Office raises faculty concern

By Paul Kirk

Despite the tone of anger expressed by Faculty Senate members over the bureaucratic means of the Chancellor’s Office and Board of Regents, there was no official vote taken on members’ confidence in the BOR.

Senate member Rodolphe J. De Seife said he wanted to bring forth the resolution that the senate design a letter of concern over the Chancellor’s Office, despite the delay senate discussion would cause.

De Seife said he had no pride of authorship, and much of his resolution had been taken from a similar one designed at Southern Illinois University to explore the successfulness of its Chancellor’s Office.

The Chancellor’s Office started off as a coordinating office years ago. It has mushroomed into an office that needs a chancellor, seven vice chancellors, deputy vice-chancellors, assistants to the deputy vice-chancellors and two lawyers, whereas before it needed only two people, he said.

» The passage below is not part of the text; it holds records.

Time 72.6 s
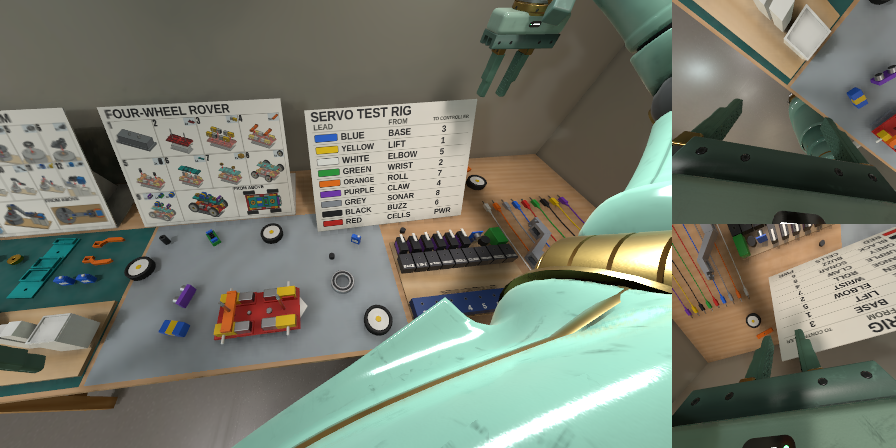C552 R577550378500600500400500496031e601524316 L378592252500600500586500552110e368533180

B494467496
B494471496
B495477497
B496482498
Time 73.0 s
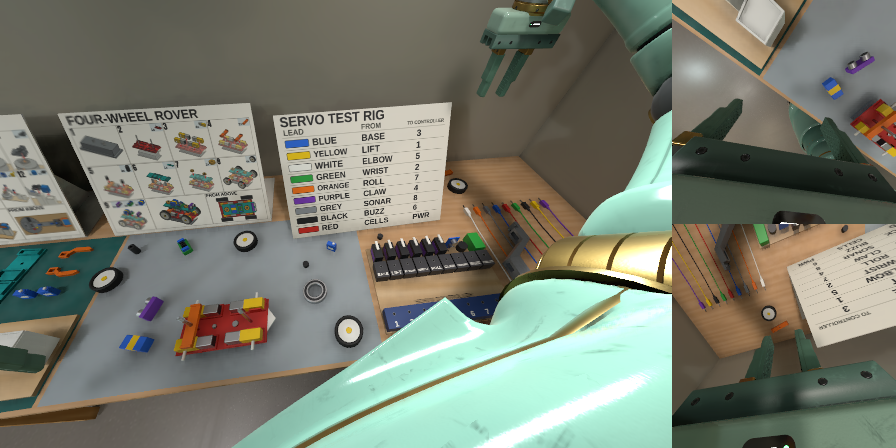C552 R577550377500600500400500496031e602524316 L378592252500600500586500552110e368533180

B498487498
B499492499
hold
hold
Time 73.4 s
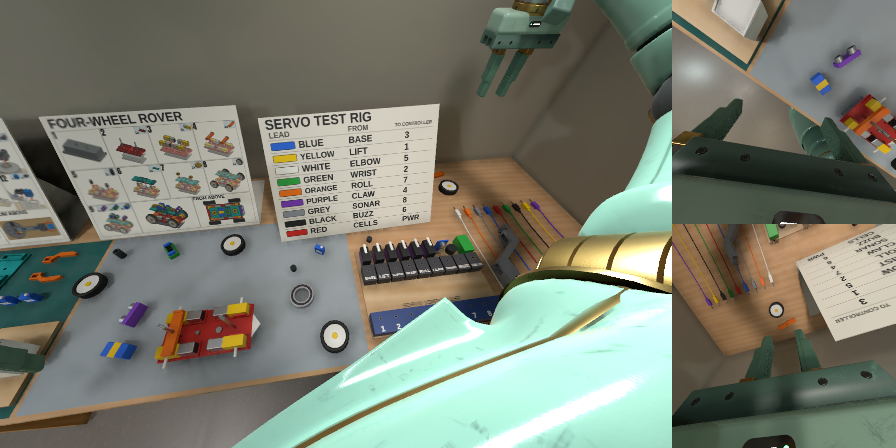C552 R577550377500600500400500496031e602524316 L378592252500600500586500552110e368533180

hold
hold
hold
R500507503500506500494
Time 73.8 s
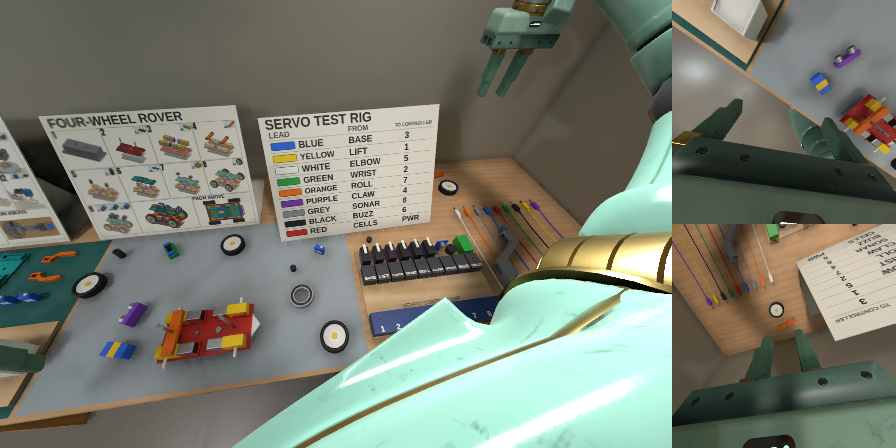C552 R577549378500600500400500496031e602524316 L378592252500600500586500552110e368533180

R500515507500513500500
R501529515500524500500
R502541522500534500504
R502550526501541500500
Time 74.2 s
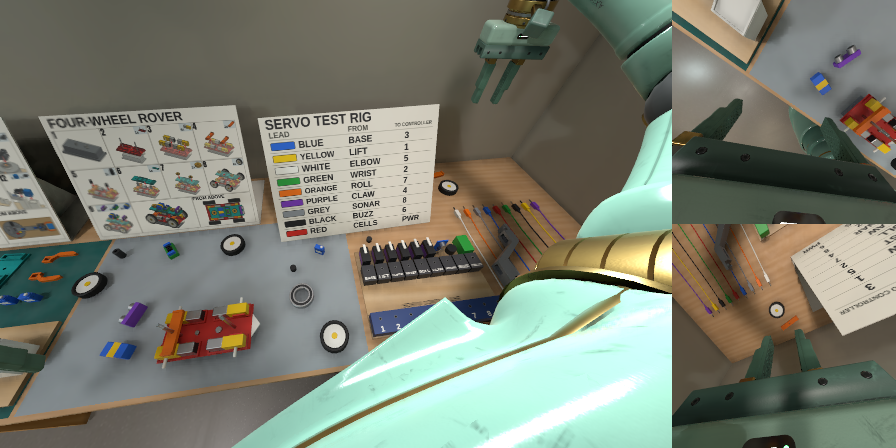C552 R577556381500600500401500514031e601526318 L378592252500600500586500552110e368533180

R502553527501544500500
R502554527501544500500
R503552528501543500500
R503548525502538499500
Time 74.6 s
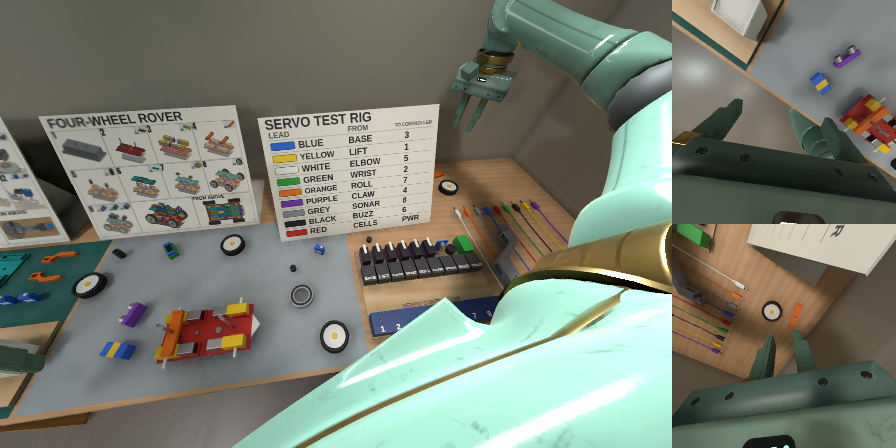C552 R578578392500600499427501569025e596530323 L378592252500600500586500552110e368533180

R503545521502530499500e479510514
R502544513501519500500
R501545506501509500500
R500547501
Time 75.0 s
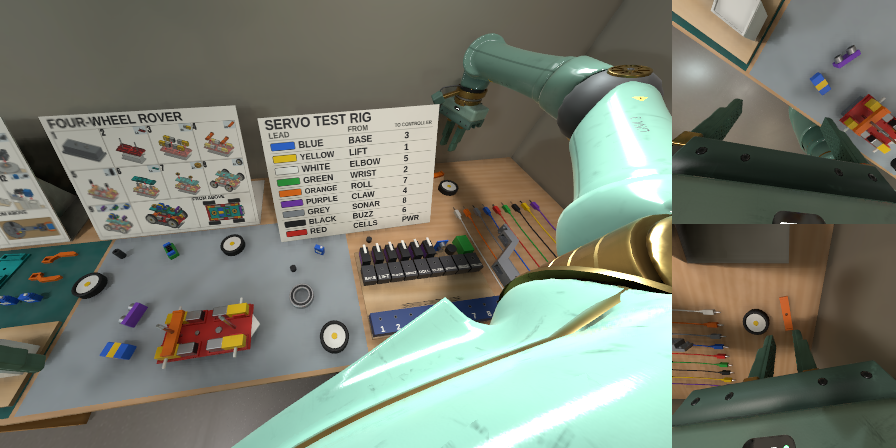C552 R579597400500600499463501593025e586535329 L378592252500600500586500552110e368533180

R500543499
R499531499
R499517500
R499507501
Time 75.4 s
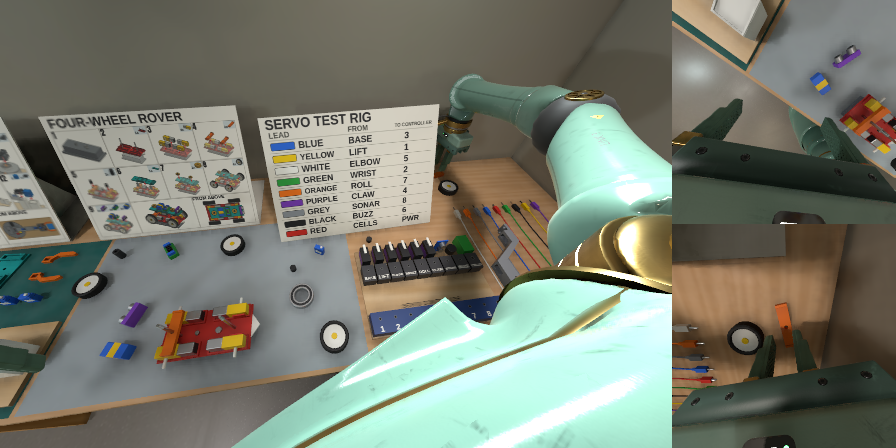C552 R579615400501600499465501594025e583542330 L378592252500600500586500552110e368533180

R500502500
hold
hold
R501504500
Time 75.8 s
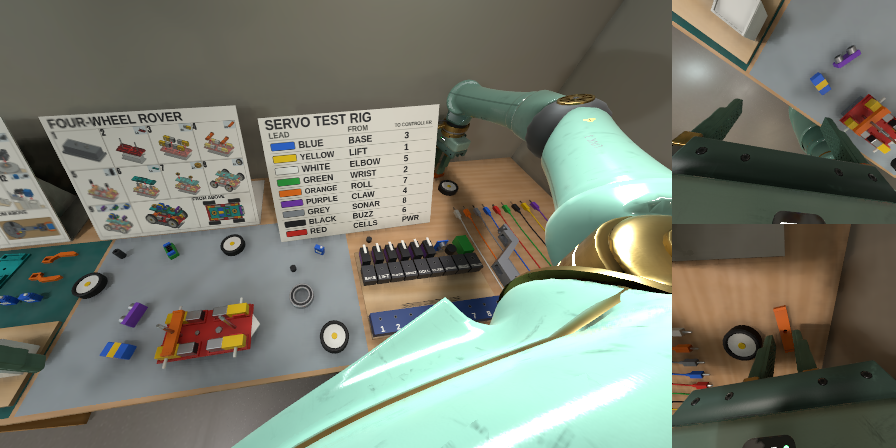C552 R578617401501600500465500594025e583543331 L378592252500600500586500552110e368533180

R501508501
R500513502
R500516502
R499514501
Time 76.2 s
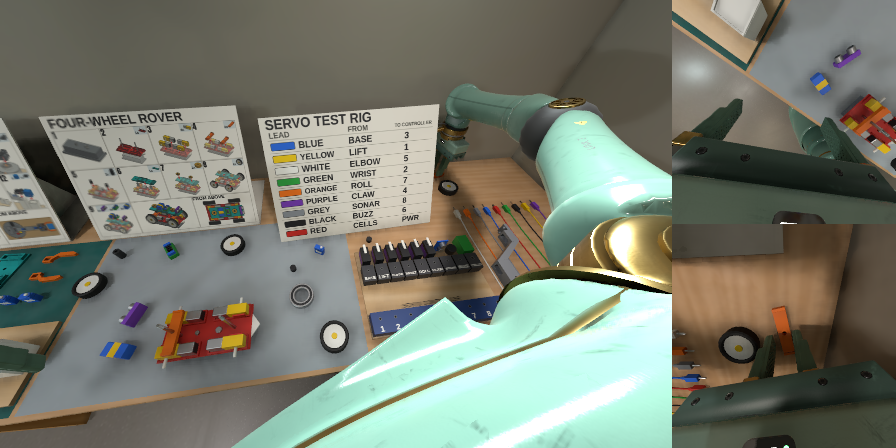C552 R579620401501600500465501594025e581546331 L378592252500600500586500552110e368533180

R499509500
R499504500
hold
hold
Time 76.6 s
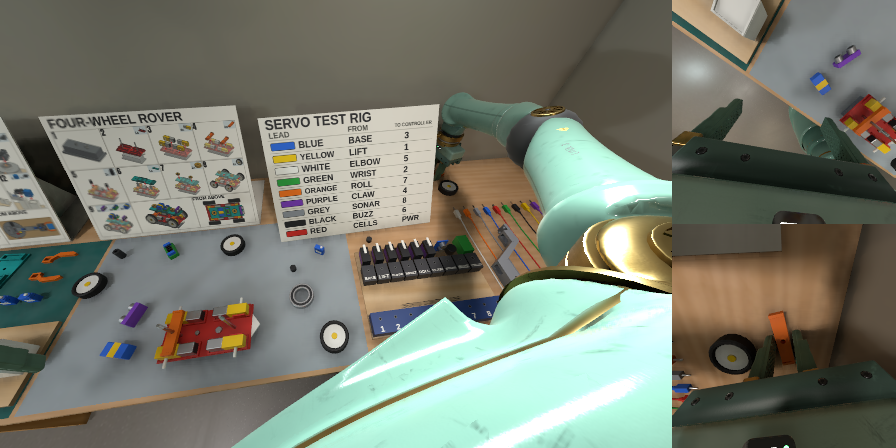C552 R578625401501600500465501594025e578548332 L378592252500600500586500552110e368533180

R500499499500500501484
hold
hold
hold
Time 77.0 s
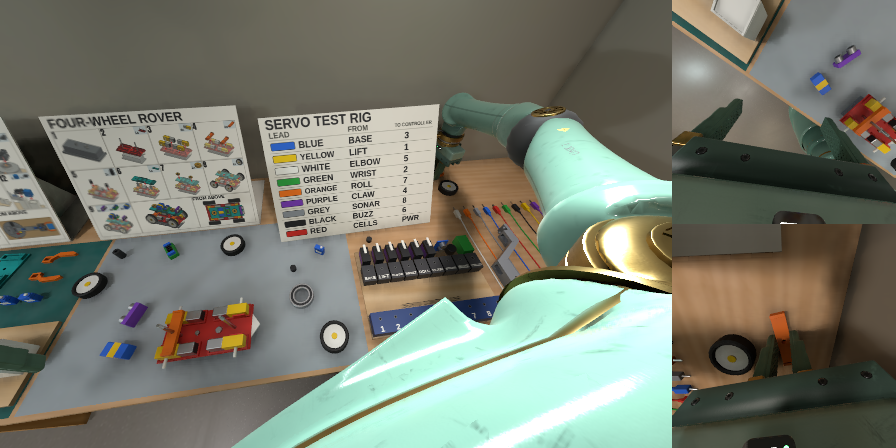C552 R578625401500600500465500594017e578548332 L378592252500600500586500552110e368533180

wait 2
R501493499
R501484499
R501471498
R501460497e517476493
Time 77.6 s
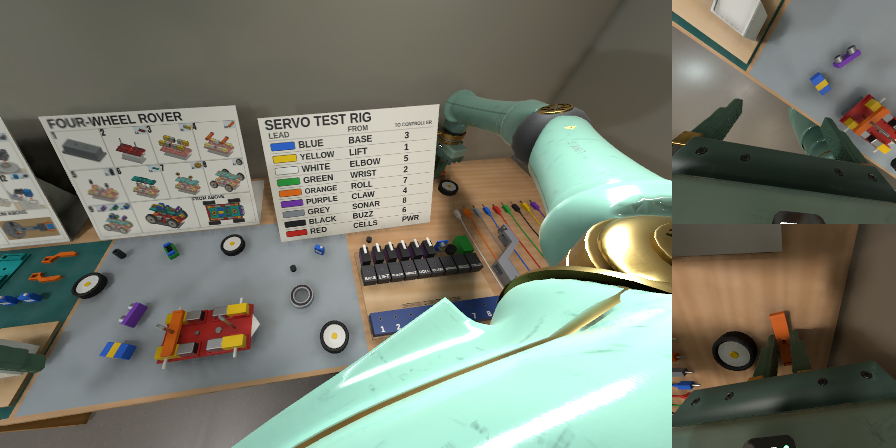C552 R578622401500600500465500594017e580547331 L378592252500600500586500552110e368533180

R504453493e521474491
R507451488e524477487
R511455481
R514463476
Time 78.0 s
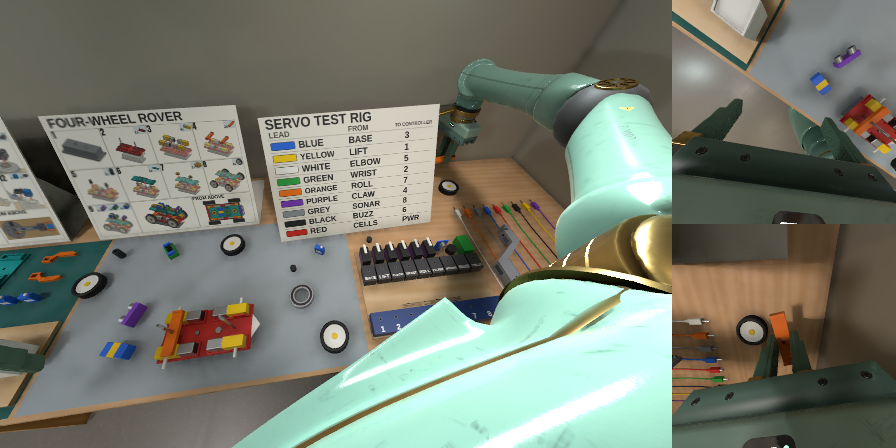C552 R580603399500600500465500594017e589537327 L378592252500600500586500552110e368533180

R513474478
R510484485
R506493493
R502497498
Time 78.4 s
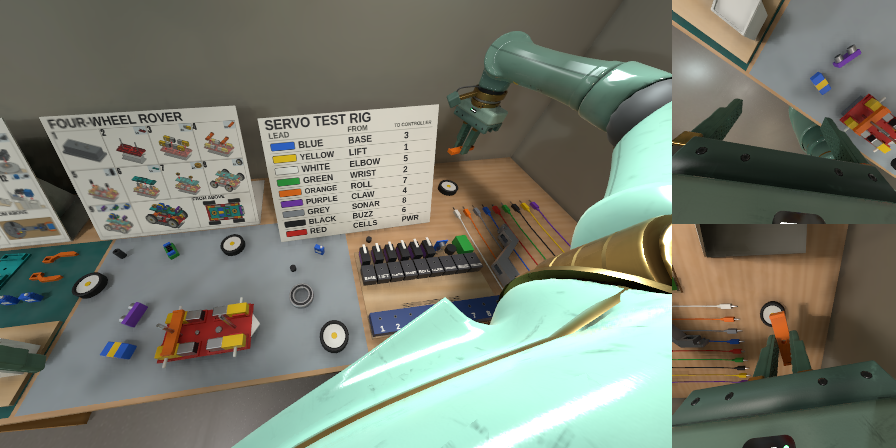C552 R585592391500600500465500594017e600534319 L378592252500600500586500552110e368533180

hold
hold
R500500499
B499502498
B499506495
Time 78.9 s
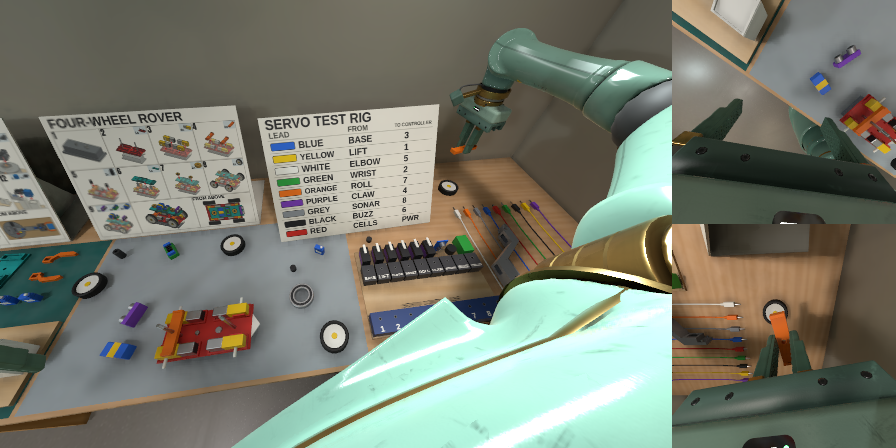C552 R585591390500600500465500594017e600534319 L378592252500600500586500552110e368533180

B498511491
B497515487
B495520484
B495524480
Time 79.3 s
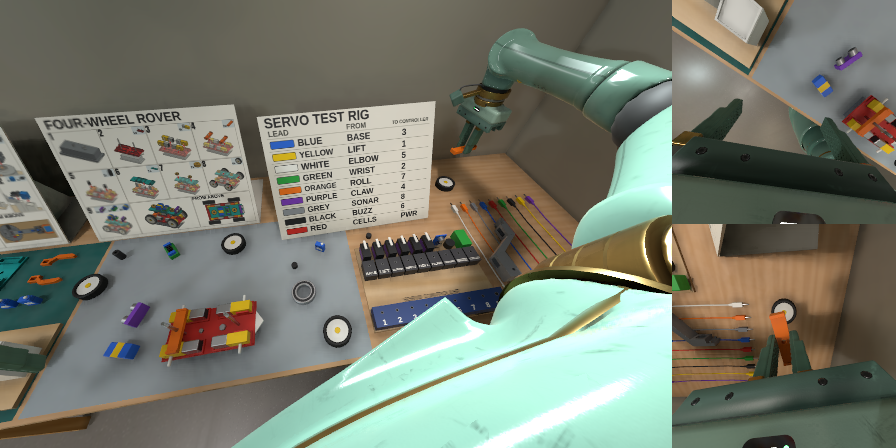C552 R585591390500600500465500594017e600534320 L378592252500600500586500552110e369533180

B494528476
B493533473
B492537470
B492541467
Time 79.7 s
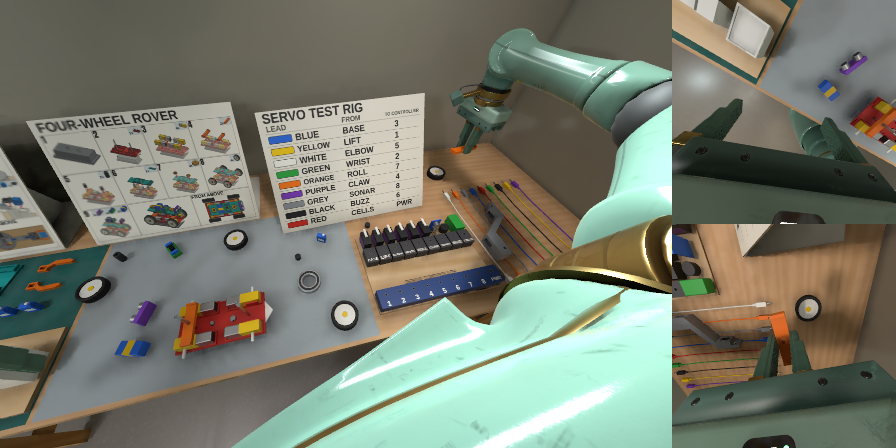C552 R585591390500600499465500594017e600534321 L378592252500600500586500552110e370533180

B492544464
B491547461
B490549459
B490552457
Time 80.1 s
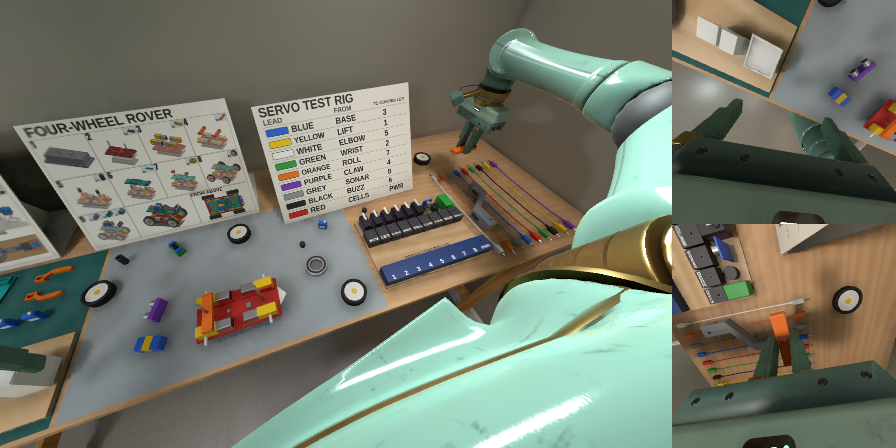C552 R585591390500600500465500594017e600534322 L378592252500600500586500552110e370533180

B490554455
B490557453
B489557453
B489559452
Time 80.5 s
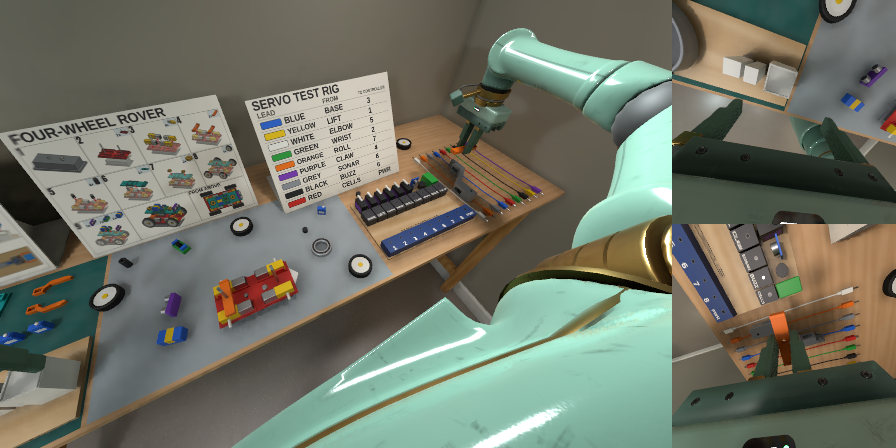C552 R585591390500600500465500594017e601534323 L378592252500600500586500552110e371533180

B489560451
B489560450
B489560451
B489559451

“If we need a Chancellor’s Office then so be it, but we have to reorganize the machinery behind it,” De Seife said.

De Seife said faculty members should be on BOR evaluation committees on a formal basis. Telling universities they don’t have enough people who know about management is lunacy, he said.

“There are more faculty members that know more about management rather than paper shuffling, which is what these people do,” he said.

Senate member Bob Suchner said he didn’t think the resolution stated what De Seife had said.

“The resolution calls for a meaningful evaluation which I think the Chancellor’s Office will interpret as what they’re doing already,” he said.

Member Arra Garab called for a “meaty expository” stating what the senate really meant.

J. Carroll Moody, president of the faculty senate, was given the authority to construct an ad hoc committee to construct a resolution to be brought forward at the next faculty senate meeting.